Après le prêtre ressuscité, voilà l’histoire des enfants aux yeux crevés, qui, miraculeusement aussi, recouvrent la vue. Les journaux Informaciones et El Debate lançaient au lendemain des troublés la nouvelle selon laquelle des enfants de gardes civils auraient été mutilés par les rebelles :

"Comme le montre notre gravure, reproduction d’un croquis pris sur place, nombre de ces enfants ont les yeux crevés. Ces petits resteront à jamais aveugles, et témoigneront toute leur vie du degré de cruauté auquel peuvent atteindre... (etc., etc.)." — Informaciones,

Cependant, une commission sanitaire, dirigée par le Dr Espinosa, de l’Institut de Puériculture d’Oviédo, ayant parcouru les Asturies à la recherche de ces malheureux enfants, vient de faire connaître, par la bouche de son président, le résultat de son enquête. Le voici :

"Jusqu’à ce jour, déclare le Dr Espinosa, dans une note écrite, la Commission d’enquête dont j’ai eu l’honneur d’être nommé président, n’a trouvé, reçu, ni vu aucun enfant présentant des lésions de quelque nature reçus confirment en tous points le résultat de notre que ce soit. Toutes les recherches et tous les rapports propre enquête, dans la province des Asturies, et notamment dans les centres du bassin minier." — El Liberal, Madrid.

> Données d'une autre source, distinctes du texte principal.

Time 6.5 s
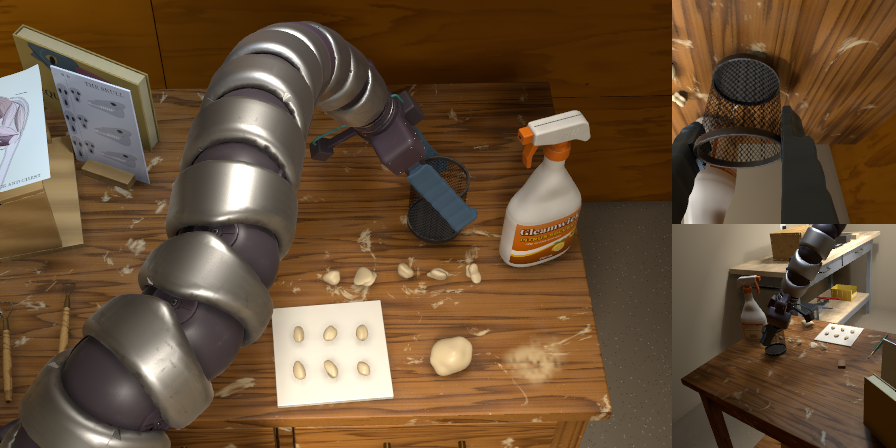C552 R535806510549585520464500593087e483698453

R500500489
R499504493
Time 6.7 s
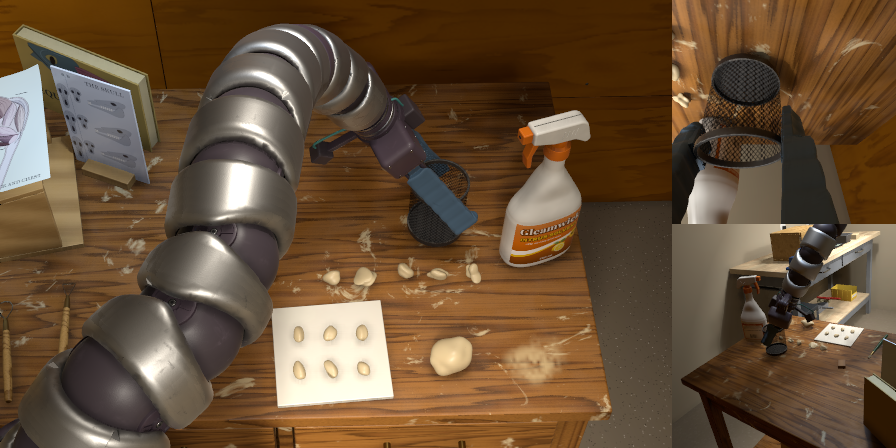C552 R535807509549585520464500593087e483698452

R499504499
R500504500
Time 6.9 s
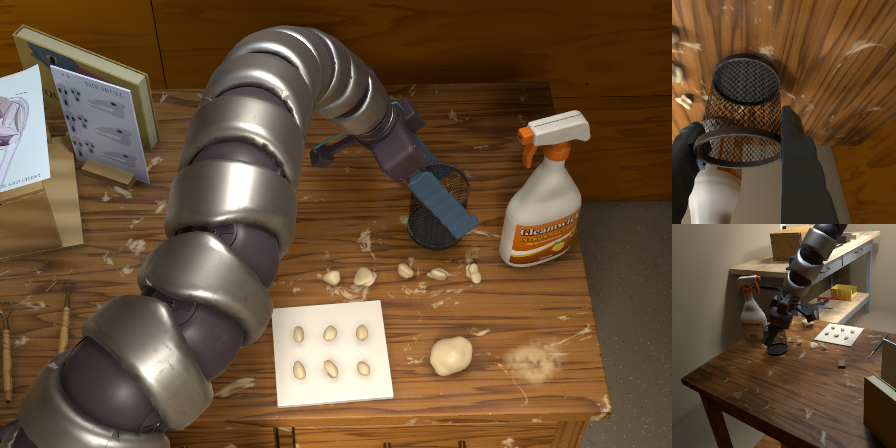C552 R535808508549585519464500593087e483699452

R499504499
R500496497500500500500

Bien entendu le tableau des "atrocités révolutionnaires" eut été incomplet sans un petit récit de religieuses violées, puis dépecées, brûlées vives, etc. Parmi les victimes de ces actes de sadisme enfantés par l’imagination cléricale — la presse madrilène était unanime à citer les sœurs du couvent et de l’hôpital St-Vincent-de-Paul d’Oviedo.

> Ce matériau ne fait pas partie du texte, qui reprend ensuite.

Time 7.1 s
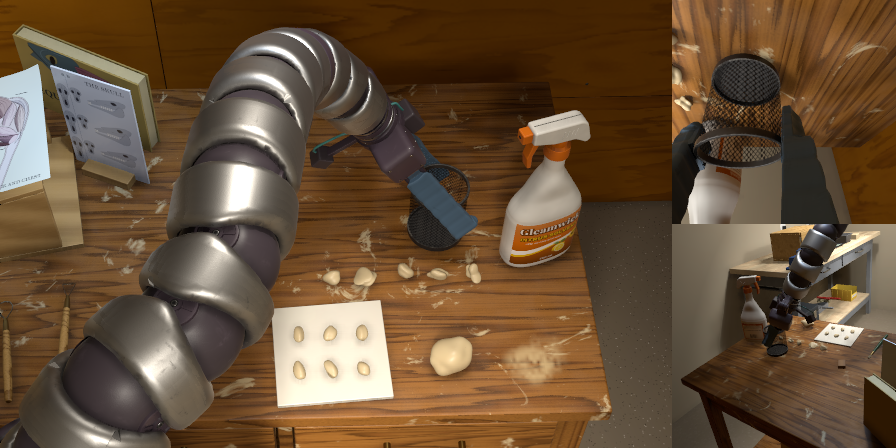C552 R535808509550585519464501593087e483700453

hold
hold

L’envoyé de l’agence International News Service eut l’heureuse surprise de trouver les bonnes sœur : en bonne santé et aussi intactes que si rien ne s’était passé. Reçu par la supérieure de l’établissement, il enregistra la déclaration suivante :

"Dès les premiers jours de l’insurrection, les chef des rebelles se sont présentés à l’hôpital et m’ont demandé de soigner, leurs camarades blessés. L’un de ces chefs m’a dit : "Laissez-nous entrer, et il ne vous sera fait aucun mal." Bien entendu, nous soignâmes les blessés, et aucune des vingt-cinq religieuses qui sont ici sous mes ordres n’a été molestée. Bien plus, les malades qui étaient déjà en traitement chez nous ont été laissés à leur place, malgré la pénurie des lits." — Heraldo de Madrid.